Decrease Maintenance Spending by Increasing Reliability

People don’t always behave rationally. When professionals spend years wasting money on avoidable repairs and replacements, that’s a perfect example of faulty thinking. Decision-makers often delay upgrading their procedures because it just doesn’t feel like the right time for a drastic change—but a look at the data reveals that it’s always the right time to start boosting your reliability.

In an article for Maintenance Technology, expert Al Poling tallies the dollar value of unnecessary breakdowns...

Some professionals believe that increasing reliability won’t pay off because there’s not much room for improvement. In fact, according to studies, the best-performing plants average 1% downtime a year, while for average performers it’s 7%—a sevenfold difference! So if you’re less than stellar, how does that affect your bottom line?

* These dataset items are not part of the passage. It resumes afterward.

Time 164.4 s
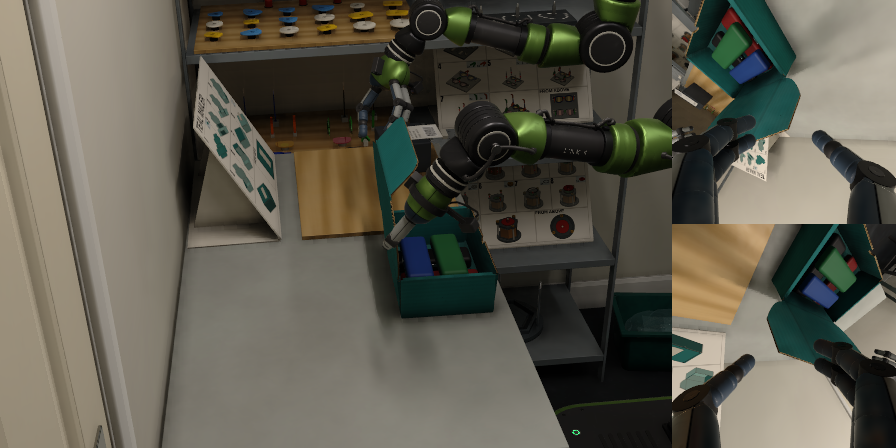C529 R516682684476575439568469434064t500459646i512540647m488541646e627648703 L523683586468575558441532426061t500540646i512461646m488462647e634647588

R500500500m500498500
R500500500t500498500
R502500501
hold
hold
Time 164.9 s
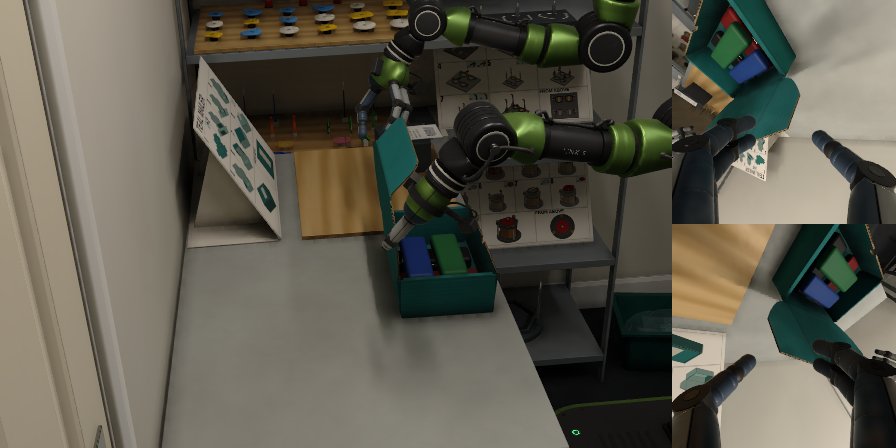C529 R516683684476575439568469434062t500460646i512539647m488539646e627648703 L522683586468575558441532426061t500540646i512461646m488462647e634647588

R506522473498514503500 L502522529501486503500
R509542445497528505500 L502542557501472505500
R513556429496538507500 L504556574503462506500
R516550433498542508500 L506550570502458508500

  • The first line item to consider is labor. Poling states, "Best performers average less than four days of downtime/year due to unreliability, including annualized downtime for turnarounds. Average performers endure more than 25 days of downtime/year due to unreliability. With a direct correlation between the number of equipment failures and the number of craft workers required to repair that equipment, the average-performing manufacturer would have spend seven times more on labor than the best performer."
  • Paying repair workers goes hand in hand with paying for repair materials. Poling hypothesizes that the amount spent on materials is usually roughly equivalent to the amount spent on labor.
  • Finally, there’s the largest expense—equipment replacement. Top performers already understand that proactive maintenance is the key to minimize equipment replacement. Emerson Process Management defines the practice of proactive maintenance as "analyzing why performance is degrading and then corrects the source of problems. The goal is not just to avoid a failure but to restore or even improve equipment performance. The best-practices plant of the future will actually spend more on maintenance to include this proactive approach in their arsenal and more than regain the investment in increased plant efficiency."

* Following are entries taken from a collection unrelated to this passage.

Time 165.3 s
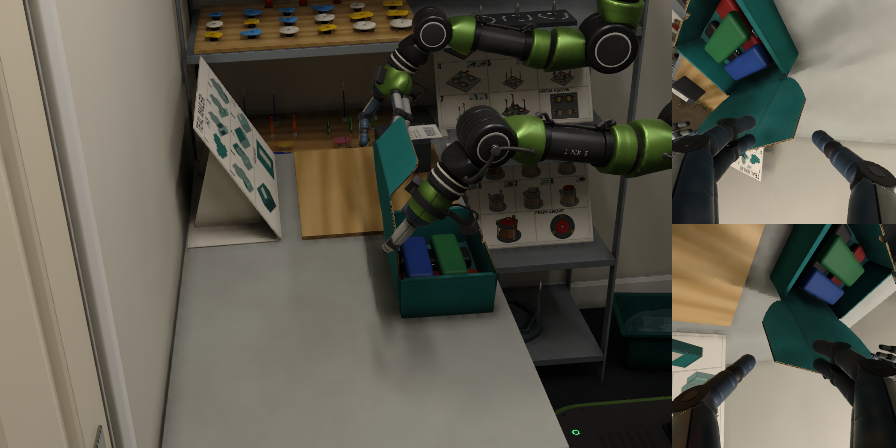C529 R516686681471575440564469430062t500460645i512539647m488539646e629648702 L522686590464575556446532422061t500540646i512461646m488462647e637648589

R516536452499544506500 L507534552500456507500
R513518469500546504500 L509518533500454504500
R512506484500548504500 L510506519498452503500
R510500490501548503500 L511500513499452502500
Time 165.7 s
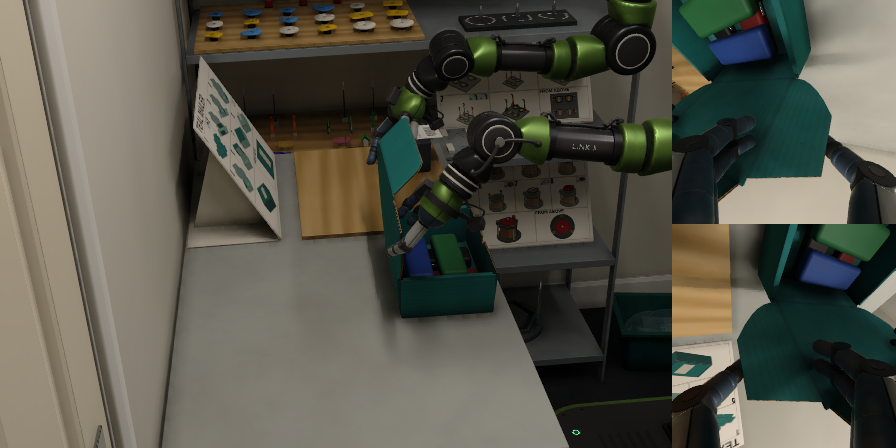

Soloman Associates adds, "If your plant mechanical availability is not well above 96%, you have valuable untapped margin. If your maintenance cost as a percentage of plant replacement value is not well below 2%, you may be spending too much." So, how can you achieve these results?

Don’t run to failure

We know that the biggest single maintenance expense is replacing equipment. Average companies assume replacement is inevitable, and keep using machines with little maintenance until eventually they fail conclusively. But every breakdown has a cause, and if you can figure out what causes are, you can prevent it. In his book Friction and Wear of Materials, MIT’s Ernest Rabinowicz determined that 70% of machine failure is due to surface degradation, and half of that comes from mechanical wear. Finally, research by the Society of Tribologists and Lubrication Engineers (STLE) and the National Research Council of Canada (NRCC) found up to 82% of mechanical wear of industrial machinery is due to particle contamination of the lubricating oil.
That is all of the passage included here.